Katanya ProFesionaL ?

1

Category : tentang Opini, tentang PeKerJaan

Seorang rekan kantor yang sejak dulu saya curigai memiliki kelainan pada otaknya kerap mengatakan pada kami, “Semestinya kita ini bekerja dan diperlakukan secara Profesional…” Begitu terus sedari pertama saya menginjakkan kaki di kantor ini. Ya, bisa dikatakan sudah hampir lima tahun saya mengabdi sebagai pegawai negeri yang artinya selama lima tahun pula pikiran saya dicekoki oleh kata-kata mutiara yang gak jelas alasan dan penerapannya itu.

Mau tahu kenapa rekan saya selalu berusaha menekankan kata ‘Profesional’ dalam setiap usahanya ? karena ia menuntut bahwa setiap pekerjaan yang ia lakukan dihargai dengan lembaran kertas merah, entah oleh sesama rekan, atasan hingga rekanan.

Padahal kami ini pegawai negeri loh. Yang notabene sudah mendapatkan gaji setiap bulannya plus insentif sebagai sumber dana tambahan agar kami bekerja lebih giat, diluar dana-dana lain yang tak resmi macam amplop misalnya. Ups… Kelepasan. Sori, yang amplop tadi mbok ya jangan dipercaya gituh…

Eh, kira-kira apa maksudnya sih kata ‘Profesional’ itu sebenarnya ? apa si rekan sudah mengetahuinya sebelum ia mengatakannya setiap kali diberikan atau dilimpahkan pekerjaan ?

Iseng saya nyari arti kata ‘Profesional’ pada mbah Google, ada dua yang paling menarik saya dapatkan. Berikut intinya :

Untuk kategori tenaga PNS, ‘Profesional’ itu bisa diartikan sebagai tenaga yang memiliki technical dan manager skill yang mampu mendukung kinerja dan etos kerja PNS sebagai abdi negara dan masysarakat. PNS itu dituntut dapat melaksanakan pembangunan dan pelayanan terhadap masyarakat dengan sebaik mungkin.

Adapun ciri-ciri PNS yang ‘Profesional’ adalah PNS yang mampu melaksanakan tugas dan tanggung jawab, serta memiliki pengetahuan dan keterampilan manejerial dasar sesuai dengan kedudukannya.
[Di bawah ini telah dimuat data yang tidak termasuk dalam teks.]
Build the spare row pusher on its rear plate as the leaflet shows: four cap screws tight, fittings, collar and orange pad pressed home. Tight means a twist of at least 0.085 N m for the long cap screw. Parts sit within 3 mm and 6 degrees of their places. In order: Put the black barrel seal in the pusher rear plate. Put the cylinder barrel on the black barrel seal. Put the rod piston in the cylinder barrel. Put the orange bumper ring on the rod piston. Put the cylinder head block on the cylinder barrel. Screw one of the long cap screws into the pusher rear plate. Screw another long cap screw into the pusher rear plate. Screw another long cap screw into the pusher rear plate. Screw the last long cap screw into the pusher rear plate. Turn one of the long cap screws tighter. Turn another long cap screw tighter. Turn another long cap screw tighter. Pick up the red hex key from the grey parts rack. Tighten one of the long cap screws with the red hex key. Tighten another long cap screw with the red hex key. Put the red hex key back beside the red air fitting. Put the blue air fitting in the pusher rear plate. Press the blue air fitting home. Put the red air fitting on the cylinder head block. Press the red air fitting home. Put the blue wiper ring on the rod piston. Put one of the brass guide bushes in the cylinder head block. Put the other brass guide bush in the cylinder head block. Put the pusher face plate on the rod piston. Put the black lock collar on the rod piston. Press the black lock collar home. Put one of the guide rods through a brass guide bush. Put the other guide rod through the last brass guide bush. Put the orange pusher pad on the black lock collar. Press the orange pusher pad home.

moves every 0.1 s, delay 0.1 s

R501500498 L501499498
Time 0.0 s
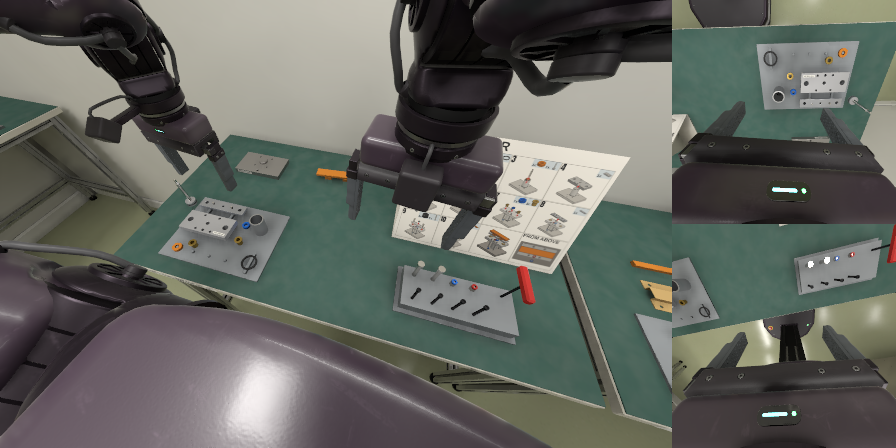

Kedua adalah resume dari sebuah buku yang kebetulan memiliki arti mirip dengan kerja ‘Profesional’ yaitu 8 Etos kerja unggulan :
1. Kerja adalah Rahmat; bekerja tulus penuh syukur
2. Kerja adalah Amanah; bekerja benar penuh tanggung jawab
3. Kerja adalah Panggilan; bekerja tuntas penuh integritas
4. Kerja adalah Aktualisasi; bekerja keras penuh semangat
5. Kerja adalah Ibadah; bekerja serius penuh kecintaan
6. Kerja adalah Seni; bekerja cerdas penuh kreativitas
7. Kerja adalah Kehormatan; bekerja unggul penuh ketekunan
8. Kerja adalah Pelayanan; bekerja paripurna penuh kerendahan hati

Nah, bercermin dari kedua hasil diatas, dalam hati kecil saya pribadi, hingga kinipun saya masih bertanya-tanya, apakah rekan saya tadi itu sudah melaksanakan ‘Profesionalisme’nya sebagai PNS minimal dengan memberlakukan 8 Etos kerja tadi ? Trus apakah pantas kalo rekan saya itu menuntut agar lingkungan menghargainya secara ‘Profesional’ sedangkan ia sendiri belum mampu memberikan ‘Profesionalisme’nya secara baik dan utuh ?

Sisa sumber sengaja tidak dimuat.